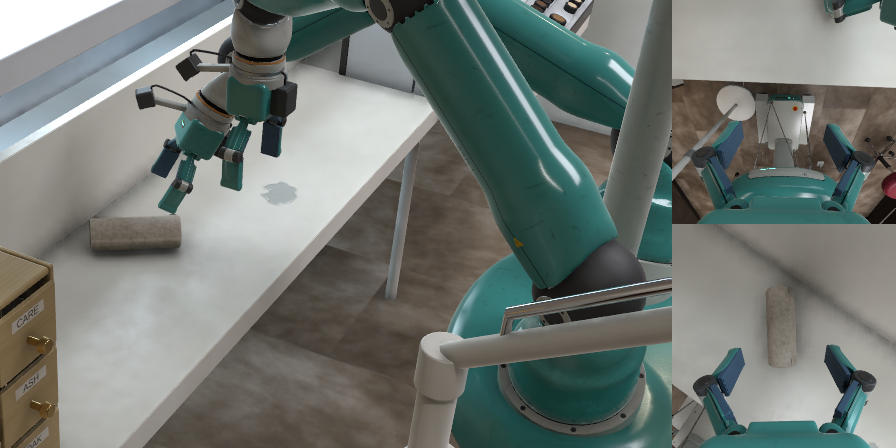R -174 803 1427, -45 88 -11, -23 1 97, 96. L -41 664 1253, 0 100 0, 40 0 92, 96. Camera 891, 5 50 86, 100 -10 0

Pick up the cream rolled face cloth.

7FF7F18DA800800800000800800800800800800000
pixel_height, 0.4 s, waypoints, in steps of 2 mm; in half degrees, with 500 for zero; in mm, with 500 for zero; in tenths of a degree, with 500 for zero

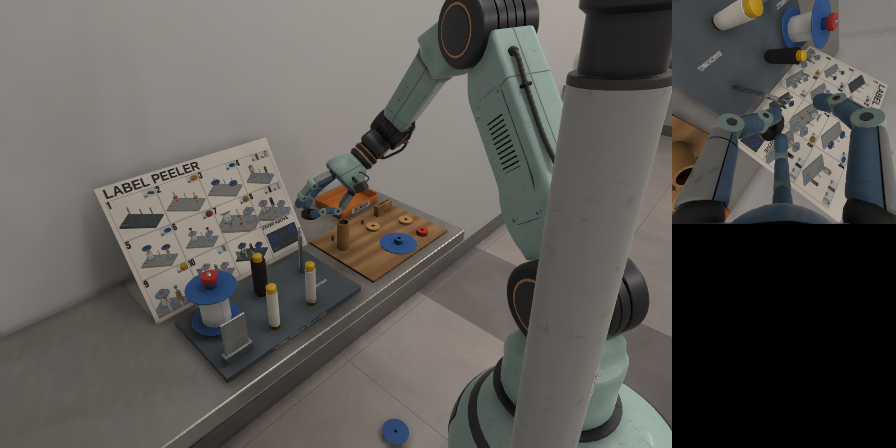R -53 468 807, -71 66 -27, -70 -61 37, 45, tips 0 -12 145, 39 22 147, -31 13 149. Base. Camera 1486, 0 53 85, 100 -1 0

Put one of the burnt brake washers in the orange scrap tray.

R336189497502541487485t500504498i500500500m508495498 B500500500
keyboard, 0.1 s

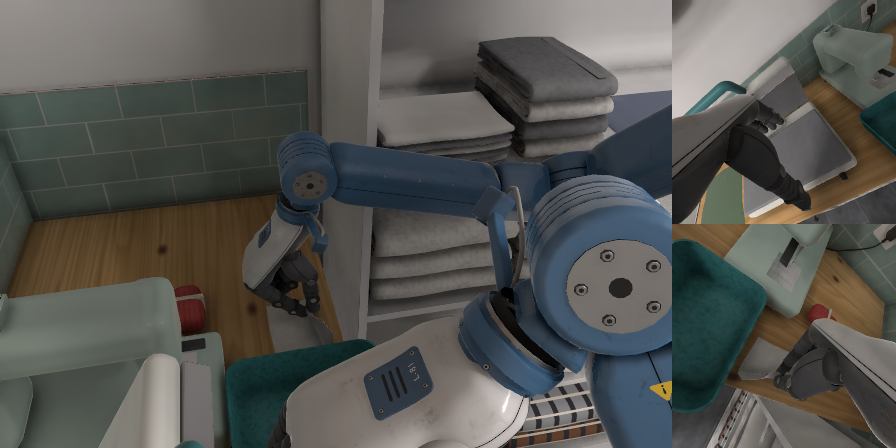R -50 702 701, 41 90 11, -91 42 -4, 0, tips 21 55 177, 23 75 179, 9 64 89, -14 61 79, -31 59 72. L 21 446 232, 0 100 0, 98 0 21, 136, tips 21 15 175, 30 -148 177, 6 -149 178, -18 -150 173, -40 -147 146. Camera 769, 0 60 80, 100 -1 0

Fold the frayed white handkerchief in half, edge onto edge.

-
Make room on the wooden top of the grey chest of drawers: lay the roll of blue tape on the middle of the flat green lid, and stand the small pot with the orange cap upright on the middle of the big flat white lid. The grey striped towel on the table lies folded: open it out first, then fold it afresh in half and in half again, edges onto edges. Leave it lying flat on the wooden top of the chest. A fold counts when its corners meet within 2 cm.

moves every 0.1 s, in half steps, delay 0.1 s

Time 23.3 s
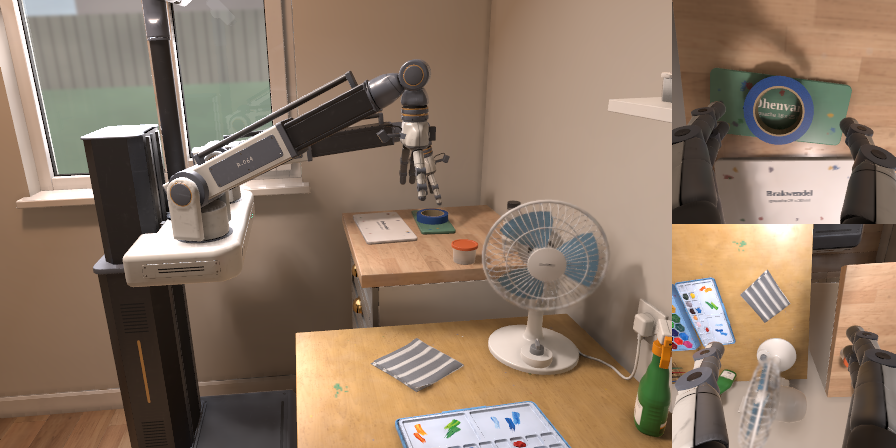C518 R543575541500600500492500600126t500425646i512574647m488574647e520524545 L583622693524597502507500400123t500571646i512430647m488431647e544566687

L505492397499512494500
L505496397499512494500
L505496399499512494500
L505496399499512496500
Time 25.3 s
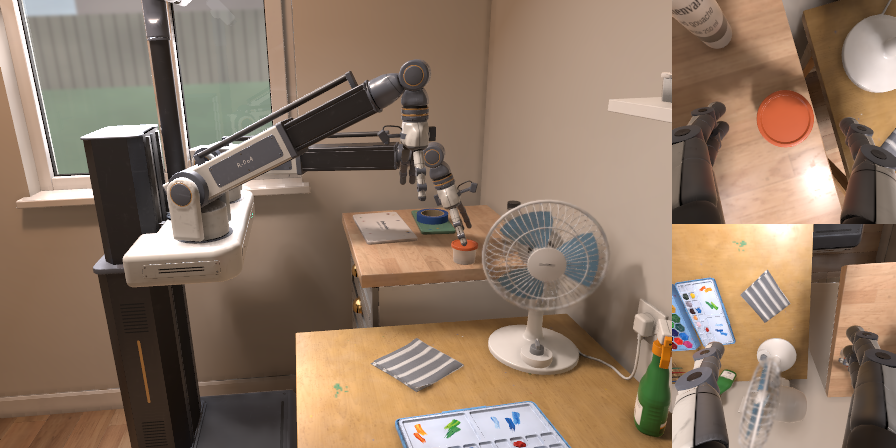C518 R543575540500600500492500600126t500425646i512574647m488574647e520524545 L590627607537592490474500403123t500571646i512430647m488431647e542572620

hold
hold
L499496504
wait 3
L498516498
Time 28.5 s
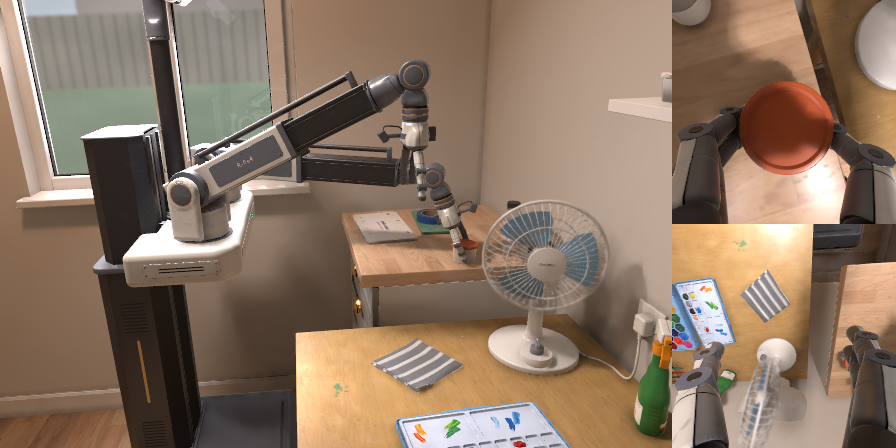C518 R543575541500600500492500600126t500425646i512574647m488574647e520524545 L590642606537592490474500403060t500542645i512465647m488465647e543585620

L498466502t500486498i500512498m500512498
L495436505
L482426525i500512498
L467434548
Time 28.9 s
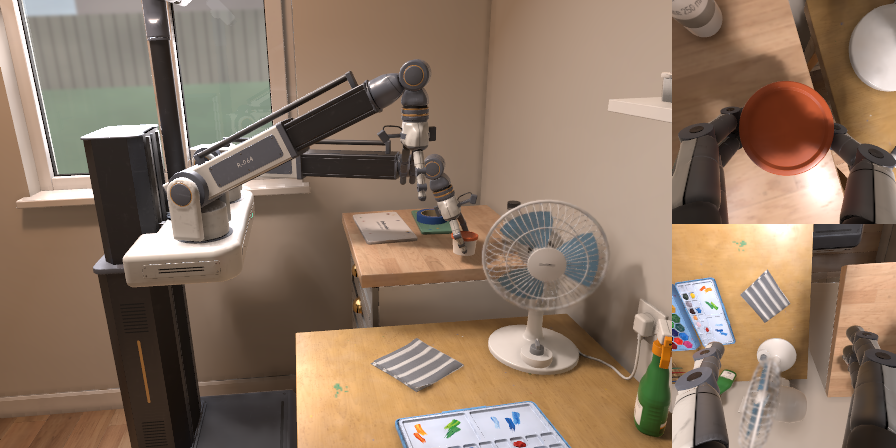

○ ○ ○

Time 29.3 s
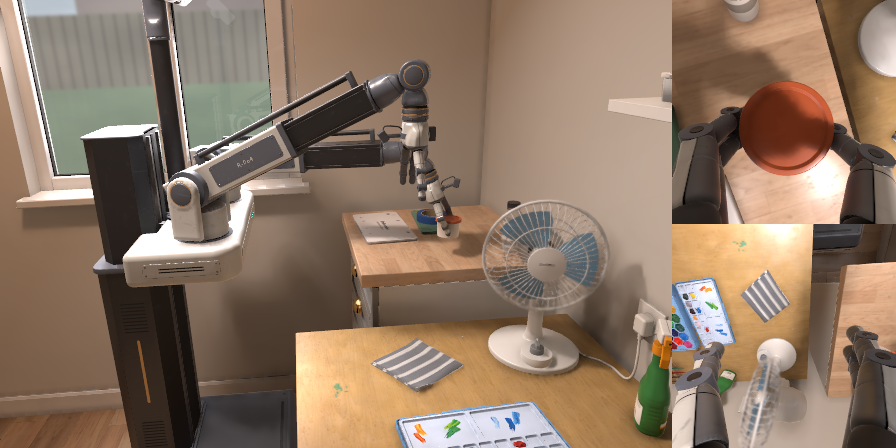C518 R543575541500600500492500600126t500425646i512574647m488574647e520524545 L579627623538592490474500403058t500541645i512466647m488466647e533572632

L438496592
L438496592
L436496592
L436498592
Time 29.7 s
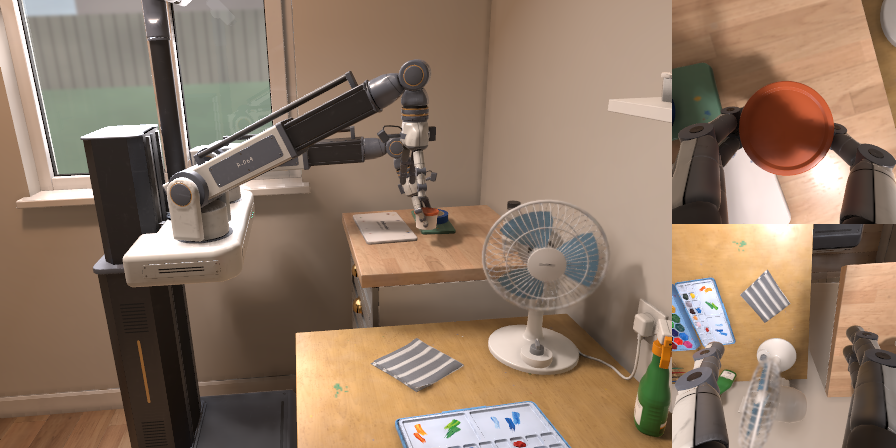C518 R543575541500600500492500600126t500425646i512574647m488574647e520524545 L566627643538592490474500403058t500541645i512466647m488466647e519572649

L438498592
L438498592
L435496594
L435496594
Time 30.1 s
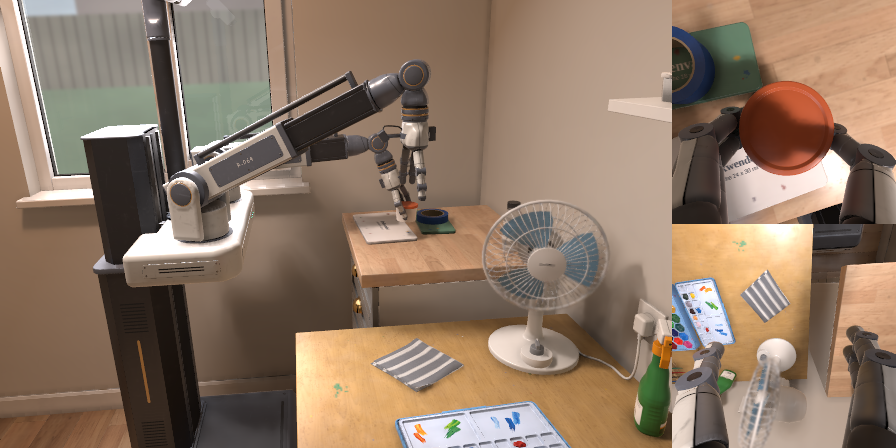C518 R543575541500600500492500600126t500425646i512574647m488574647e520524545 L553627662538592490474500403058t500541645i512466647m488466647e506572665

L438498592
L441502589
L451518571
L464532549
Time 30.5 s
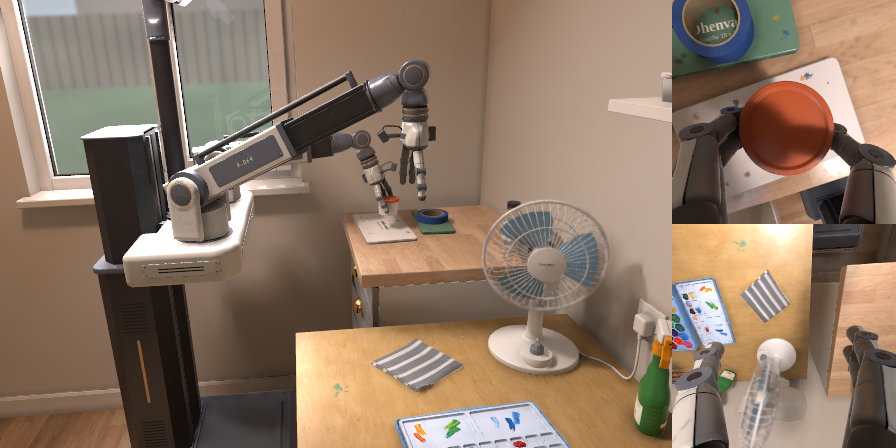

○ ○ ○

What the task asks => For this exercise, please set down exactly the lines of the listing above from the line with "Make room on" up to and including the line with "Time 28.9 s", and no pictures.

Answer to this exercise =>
Make room on the wooden top of the grey chest of drawers: lay the roll of blue tape on the middle of the flat green lid, and stand the small pot with the orange cap upright on the middle of the big flat white lid. The grey striped towel on the table lies folded: open it out first, then fold it afresh in half and in half again, edges onto edges. Leave it lying flat on the wooden top of the chest. A fold counts when its corners meet within 2 cm.

moves every 0.1 s, in half steps, delay 0.1 s

Time 23.3 s
C518 R543575541500600500492500600126t500425646i512574647m488574647e520524545 L583622693524597502507500400123t500571646i512430647m488431647e544566687

L505492397499512494500
L505496397499512494500
L505496399499512494500
L505496399499512496500
Time 25.3 s
C518 R543575540500600500492500600126t500425646i512574647m488574647e520524545 L590627607537592490474500403123t500571646i512430647m488431647e542572620

hold
hold
L499496504
wait 3
L498516498
Time 28.5 s
C518 R543575541500600500492500600126t500425646i512574647m488574647e520524545 L590642606537592490474500403060t500542645i512465647m488465647e543585620

L498466502t500486498i500512498m500512498
L495436505
L482426525i500512498
L467434548
Time 28.9 s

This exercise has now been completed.